I think this is included in what I intended by "adversarial training": we'd try to find tasks that cause the model to produce negligent falsehoods, train the model to perform better at those tasks, and aim for a model that is robust to someone searching for such tasks.

[-]Charlie Steiner4yΩ120

Sure - another way of phrasing what I'm saying is that I'm not super interested (as alignment research, at least) in adversarial training that involves looking at difficult subsets of the training distribution, or adversarial training where the proposed solution is to give the AI more labeled examples that effectively extend the training distribution to include the difficult cases.

It would be bad if we build an AI that wasn't robust on the training distribution, of course, but I think of this as a problem already being addressed by the field of ML without any need for looking ahead to AGI.

[-]Jon Garcia4y40

I like this approach to alignment research. Getting AIs to be robustly truthful (producing language output that is consistent with their best models of reality, modulo uncertainty) seems like it falls in the same space as getting them to keep their goals consistent with their best estimates of human goals and values.
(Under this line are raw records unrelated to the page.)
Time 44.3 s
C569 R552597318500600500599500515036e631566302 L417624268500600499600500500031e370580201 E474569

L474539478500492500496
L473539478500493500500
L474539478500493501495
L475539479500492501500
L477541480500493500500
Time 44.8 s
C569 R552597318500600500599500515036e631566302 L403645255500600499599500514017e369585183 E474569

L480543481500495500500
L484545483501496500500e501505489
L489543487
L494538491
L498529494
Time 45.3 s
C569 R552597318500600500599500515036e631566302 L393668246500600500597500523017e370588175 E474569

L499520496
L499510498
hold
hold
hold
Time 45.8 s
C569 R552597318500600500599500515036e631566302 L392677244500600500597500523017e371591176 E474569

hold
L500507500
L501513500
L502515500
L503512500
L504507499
As for avoiding negligent falsehoods, I think it will be crucial for the AI to have explicit estimates of its uncertainty for anything it might try to say. To a first approximation, assuming the system can project statements to a consistent conceptual space, it could predict the variance in the distribution of opinions in its training data around any particular issue. Then it could use this estimate of uncertainty to decide whether to state something confidently, to add caveats to what it says, or to turn it into a question for the interlocutor.

[-]Daniel Kokotajlo4yΩ330

Thanks for this!

I think that working on truthful LMs has a comparative advantage in worlds where:

--We have around 10-40 years until transformative AI

--Transformative AI is built using techniques that resemble modern deep learning

--There is a slow takeoff

--Alignment does not require vastly more theoretical insight (but may require some)

--Our current picture of the risks posed by transformative AI is incomplete

Can you elaborate on what you mean by slow takeoff here?
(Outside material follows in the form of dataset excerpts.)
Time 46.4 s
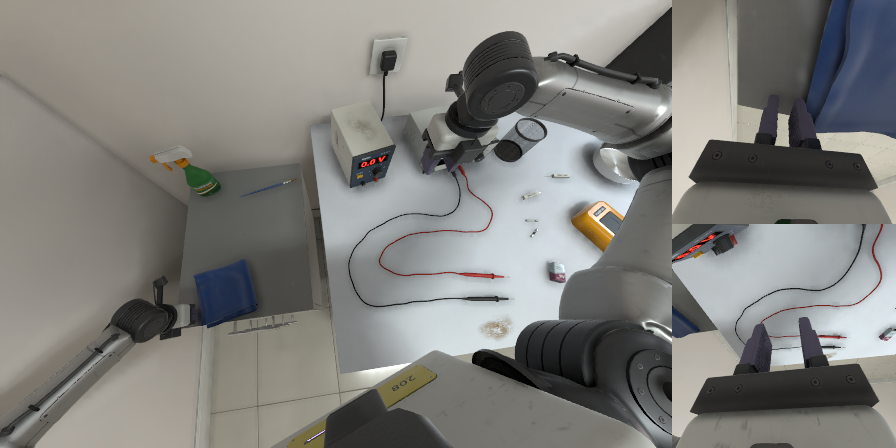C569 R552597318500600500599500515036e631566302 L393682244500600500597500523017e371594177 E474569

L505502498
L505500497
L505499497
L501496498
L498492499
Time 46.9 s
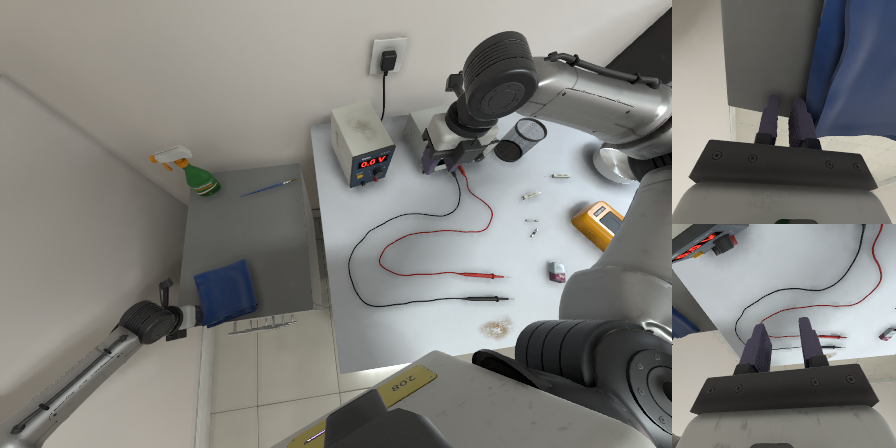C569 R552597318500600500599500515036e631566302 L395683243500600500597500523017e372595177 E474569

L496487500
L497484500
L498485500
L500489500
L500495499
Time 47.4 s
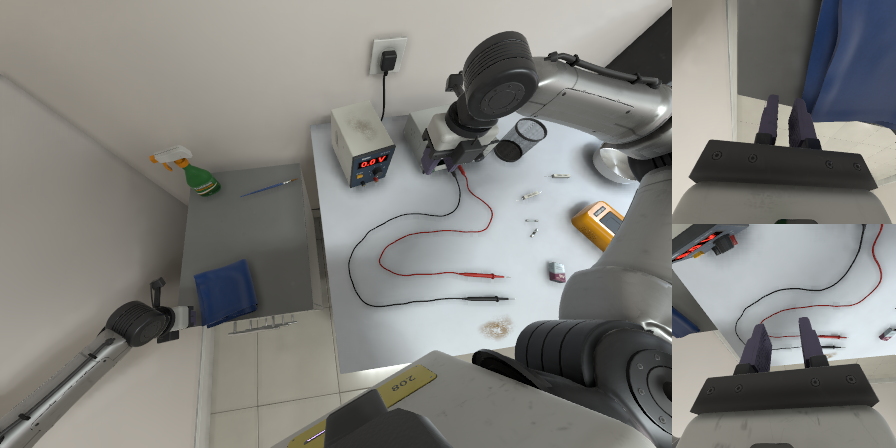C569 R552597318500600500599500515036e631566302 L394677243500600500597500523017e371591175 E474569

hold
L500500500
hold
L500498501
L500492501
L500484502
Also, what do you mean by the current picture of the risks being incomplete? What would it even mean for our picture to be complete?

[-]Jacob_Hilton4yΩ210

Thanks for these questions, these phrases were ambiguous or poorly chosen:

By "slow takeoff", I had in mind the "Paul slow takeoff" definition, although I think the (related) "Continuous takeoff" definition is more relevant to this post. The point is that trying for alignment to continually keep pace with capabilities, and to catch misalignment early, seems less valuable if there is going to be a sudden jump in capabilities. (I could be wrong about this, as I don't think I understand the fast takeoff viewpoint well.)
By "our current picture of the risks is incomplete", I meant something like: a significant portion of the total existential risk from AI comes from scenarios that have not yet been clearly articulated. More specifically, I had in mind power-seeking misalignment as the most clearly articulated risk, so I think it would have been better to say: a significant portion of the total existential risk from AI comes from risks other than power-seeking misalignment. Examples of potential sources of such risk include AI persuasion, social upheaval, deliberate misuse, authoritarianism and unforseen risks.

[-]Daniel Kokotajlo4yΩ440

Thanks, these clarifications are very helpful.
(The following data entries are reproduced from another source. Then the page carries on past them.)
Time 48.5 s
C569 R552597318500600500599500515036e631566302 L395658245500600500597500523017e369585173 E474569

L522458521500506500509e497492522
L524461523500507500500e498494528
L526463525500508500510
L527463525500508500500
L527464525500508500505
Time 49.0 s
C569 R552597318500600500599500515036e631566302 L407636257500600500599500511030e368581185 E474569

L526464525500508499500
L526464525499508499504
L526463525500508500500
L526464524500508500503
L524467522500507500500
FWIW I think paul slow takeoff is pretty unlikely for reasons to be found in this thread and this post. On the other hand, as someone who thinks fast takeoff (in various senses) is more likely than not, I don't yet see why that makes Truthful LM work significantly less useful. (By contrast I totally see why Truthful LM work is significantly less useful if AGI/TAI/etc. comes from stuff that doesn't resemble modern deep learning.)

"Catch misalignment early..." This makes it sound like misalignment is something that AIs don't have yet but might one day have, so we need to be vigilant and notice it when it appears. But instead isn't misalignment something that all AIs have by default?

My current view is that power-seeking misalignment will probably cause existential catastrophe, that persuasion tools happen first and have a >20% chance of destroying our ability to solve that problem, and that there are various philosophical and societal problems that could (>20%) get us even if we solve power-seeking misalignment. Does this mean I agree or disagree with "our current picture of the risks is incomplete?"

[-]MondSemmel4y40

FYI, the "this thread" link in your comment doesn't work. Apparently it's possible for a link to be simultaneously green and unclickable.

[-]Zack_M_Davis4y40

(The underlying HTML is <a href="http://I think that working on truthful LMs has a comparative advantage in worlds where: We have around 10-40 years until transformative AI Transformative AI is built using techniques that resemble modern deep learning There is a slow takeoff Alignment does not require vastly more theoretical insight (but may require some) Our current picture of the risks posed by transformative AI is incomplete">this thread</a>. I am also surprised that this results in clicking being a no-op, rather than a "functional" link that leads to your browser's could-not-resolve-host page.)

[-]Daniel Kokotajlo4y20

Fixed, thanks!

[-]Jacob_Hilton4yΩ330

"Catch misalignment early..." - This should have been "scary misalignment", e.g. power-seeking misalignment, deliberate deception in order to achieve human approval, etc., which I don't think we've seen clear signs of in current LMs. My thinking was that in fast takeoff scenarios, we're less likely to spot this until it's too late, and more generally that truthful LM work is less likely to "scale gracefully" to AGI. It's interesting that you don't share these intuitions.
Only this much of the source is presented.